The Big Data parallel to this is starting small from a technology and analytical infrastructure perspective and scaling it over time as necessary. Experiments that help determine which infrastructure is best for the organization can be key to building a scalable and cost-effective Big Data solution. A detailed perspective on how to go about this experimental way of choosing the right infrastructure can be found @ The Big Data Sailboat.

Start slow
“Keep it very slow, as slow as you can jog, and you’ll soon adapt,” said Barry Magee, a bronze medalist in 1960 Rome Olympic Marathon. First time marathoners are advised to run very, very slowly when starting out. The reason is that your body needs to adapt to the new stress being put on it. Running fast from day one brings the risk of sickness or injury.

As an organization adopts Big Data, a lot of stress is put on various stakeholders – the technology teams who are bringing the infrastructure together, the business owners who are providing the use case, the analytics’ practitioners who are helping answer the business questions, etc.
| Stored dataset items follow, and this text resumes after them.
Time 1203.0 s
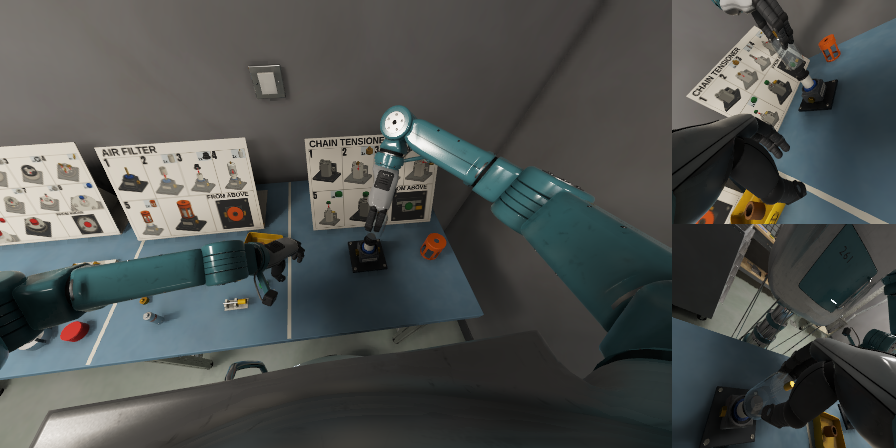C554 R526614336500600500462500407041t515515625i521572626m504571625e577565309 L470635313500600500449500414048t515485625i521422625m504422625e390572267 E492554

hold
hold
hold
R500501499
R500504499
It is very important to start slow and articulate clear use cases; define roles, responsibilities and outcomes; and identify consumption channels. Slow in this case refers to putting thought into making sure that the end result is clear business actions.

Add Variety 
Most coaches suggest that running in exactly the same environment, the same path, the same time of day, etc. is not a good strategy. Variety in training schedules in terms of pace, path, terrain, time, intensity and weather can build more endurance and better prepare runners for what’s to come.

In analytics consulting projects, variety in use cases across functional areas such as marketing, supply chain, e-commerce, etc. can help test the robustness of infrastructure, the ability to execute the use case under constraints of the functional area and success in consumption of actionable results.

Ensure purposeful practice
Preparation for a marathon cannot be shortchanged. Diet, running and exercise regimens require tremendous planning, cadence and discipline. So do Big Data implementation. We have seen many Big Data implementation go awry because of improper planning and program management.

The potential of Big Data is highly dependent on the amount of thought put in before implementation.